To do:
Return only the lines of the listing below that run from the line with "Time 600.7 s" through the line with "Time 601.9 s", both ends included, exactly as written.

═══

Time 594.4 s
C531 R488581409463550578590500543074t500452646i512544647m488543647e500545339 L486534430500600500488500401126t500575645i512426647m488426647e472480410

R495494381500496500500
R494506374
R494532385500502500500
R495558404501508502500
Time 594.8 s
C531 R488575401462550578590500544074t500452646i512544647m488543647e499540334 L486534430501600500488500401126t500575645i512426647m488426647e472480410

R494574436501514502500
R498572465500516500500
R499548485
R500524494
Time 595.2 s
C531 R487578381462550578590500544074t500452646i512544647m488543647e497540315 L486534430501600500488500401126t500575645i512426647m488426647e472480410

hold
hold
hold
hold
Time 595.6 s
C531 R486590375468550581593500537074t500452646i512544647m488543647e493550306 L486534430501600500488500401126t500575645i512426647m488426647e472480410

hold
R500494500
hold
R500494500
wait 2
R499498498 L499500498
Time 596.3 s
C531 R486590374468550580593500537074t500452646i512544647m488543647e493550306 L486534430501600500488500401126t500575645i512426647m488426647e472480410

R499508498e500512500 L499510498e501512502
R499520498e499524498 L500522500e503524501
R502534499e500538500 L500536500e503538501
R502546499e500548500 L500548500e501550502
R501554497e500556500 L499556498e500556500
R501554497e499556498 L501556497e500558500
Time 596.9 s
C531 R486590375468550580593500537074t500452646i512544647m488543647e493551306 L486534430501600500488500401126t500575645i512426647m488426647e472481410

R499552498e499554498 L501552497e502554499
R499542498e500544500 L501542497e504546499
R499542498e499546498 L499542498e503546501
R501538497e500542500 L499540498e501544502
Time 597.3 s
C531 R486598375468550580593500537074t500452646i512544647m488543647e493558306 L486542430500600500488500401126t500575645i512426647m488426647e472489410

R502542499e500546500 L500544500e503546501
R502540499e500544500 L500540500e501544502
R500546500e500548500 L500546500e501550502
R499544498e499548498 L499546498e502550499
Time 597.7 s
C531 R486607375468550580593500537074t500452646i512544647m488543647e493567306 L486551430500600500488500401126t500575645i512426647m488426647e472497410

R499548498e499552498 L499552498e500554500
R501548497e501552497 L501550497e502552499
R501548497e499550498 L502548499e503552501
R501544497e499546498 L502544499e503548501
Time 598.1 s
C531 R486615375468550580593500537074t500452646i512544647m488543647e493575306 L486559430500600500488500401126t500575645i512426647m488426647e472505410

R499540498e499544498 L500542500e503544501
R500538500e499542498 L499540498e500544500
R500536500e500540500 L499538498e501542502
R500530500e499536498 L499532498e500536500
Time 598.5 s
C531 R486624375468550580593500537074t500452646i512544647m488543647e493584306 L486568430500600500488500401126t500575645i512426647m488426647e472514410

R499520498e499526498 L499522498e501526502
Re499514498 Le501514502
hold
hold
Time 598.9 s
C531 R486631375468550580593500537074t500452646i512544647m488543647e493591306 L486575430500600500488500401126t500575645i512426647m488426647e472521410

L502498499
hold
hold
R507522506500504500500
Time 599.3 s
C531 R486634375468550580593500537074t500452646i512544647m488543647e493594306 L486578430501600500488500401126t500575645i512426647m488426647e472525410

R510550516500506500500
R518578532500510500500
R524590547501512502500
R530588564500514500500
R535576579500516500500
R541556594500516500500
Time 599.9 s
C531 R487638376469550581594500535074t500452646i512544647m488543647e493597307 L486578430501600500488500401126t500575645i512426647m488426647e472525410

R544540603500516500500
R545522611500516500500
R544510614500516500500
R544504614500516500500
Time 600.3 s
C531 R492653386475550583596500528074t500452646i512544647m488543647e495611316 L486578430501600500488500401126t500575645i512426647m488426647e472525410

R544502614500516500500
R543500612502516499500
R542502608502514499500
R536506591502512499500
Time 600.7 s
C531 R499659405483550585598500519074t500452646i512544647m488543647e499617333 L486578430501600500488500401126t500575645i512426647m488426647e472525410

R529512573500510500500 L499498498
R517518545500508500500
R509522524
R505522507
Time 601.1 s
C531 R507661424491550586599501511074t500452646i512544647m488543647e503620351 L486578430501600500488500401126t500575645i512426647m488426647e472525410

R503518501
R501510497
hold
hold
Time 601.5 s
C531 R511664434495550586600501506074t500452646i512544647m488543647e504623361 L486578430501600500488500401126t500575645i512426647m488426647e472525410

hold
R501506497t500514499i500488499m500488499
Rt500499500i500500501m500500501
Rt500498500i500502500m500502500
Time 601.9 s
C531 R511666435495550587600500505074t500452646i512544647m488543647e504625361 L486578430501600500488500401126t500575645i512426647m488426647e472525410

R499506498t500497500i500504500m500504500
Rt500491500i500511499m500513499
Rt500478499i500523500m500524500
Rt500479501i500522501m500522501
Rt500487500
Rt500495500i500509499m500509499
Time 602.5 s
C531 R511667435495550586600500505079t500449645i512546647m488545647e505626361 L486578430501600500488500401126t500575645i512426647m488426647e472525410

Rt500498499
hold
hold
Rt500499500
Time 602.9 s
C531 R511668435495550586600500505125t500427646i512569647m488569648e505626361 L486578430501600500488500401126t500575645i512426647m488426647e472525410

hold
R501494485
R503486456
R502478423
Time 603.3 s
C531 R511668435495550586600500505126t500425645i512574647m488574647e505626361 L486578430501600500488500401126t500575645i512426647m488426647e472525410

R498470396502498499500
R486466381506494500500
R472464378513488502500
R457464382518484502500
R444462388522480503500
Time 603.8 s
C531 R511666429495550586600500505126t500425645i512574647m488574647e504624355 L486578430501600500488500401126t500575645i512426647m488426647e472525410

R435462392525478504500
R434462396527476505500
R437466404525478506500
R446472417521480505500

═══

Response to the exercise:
Time 600.7 s
C531 R499659405483550585598500519074t500452646i512544647m488543647e499617333 L486578430501600500488500401126t500575645i512426647m488426647e472525410

R529512573500510500500 L499498498
R517518545500508500500
R509522524
R505522507
Time 601.1 s
C531 R507661424491550586599501511074t500452646i512544647m488543647e503620351 L486578430501600500488500401126t500575645i512426647m488426647e472525410

R503518501
R501510497
hold
hold
Time 601.5 s
C531 R511664434495550586600501506074t500452646i512544647m488543647e504623361 L486578430501600500488500401126t500575645i512426647m488426647e472525410

hold
R501506497t500514499i500488499m500488499
Rt500499500i500500501m500500501
Rt500498500i500502500m500502500
Time 601.9 s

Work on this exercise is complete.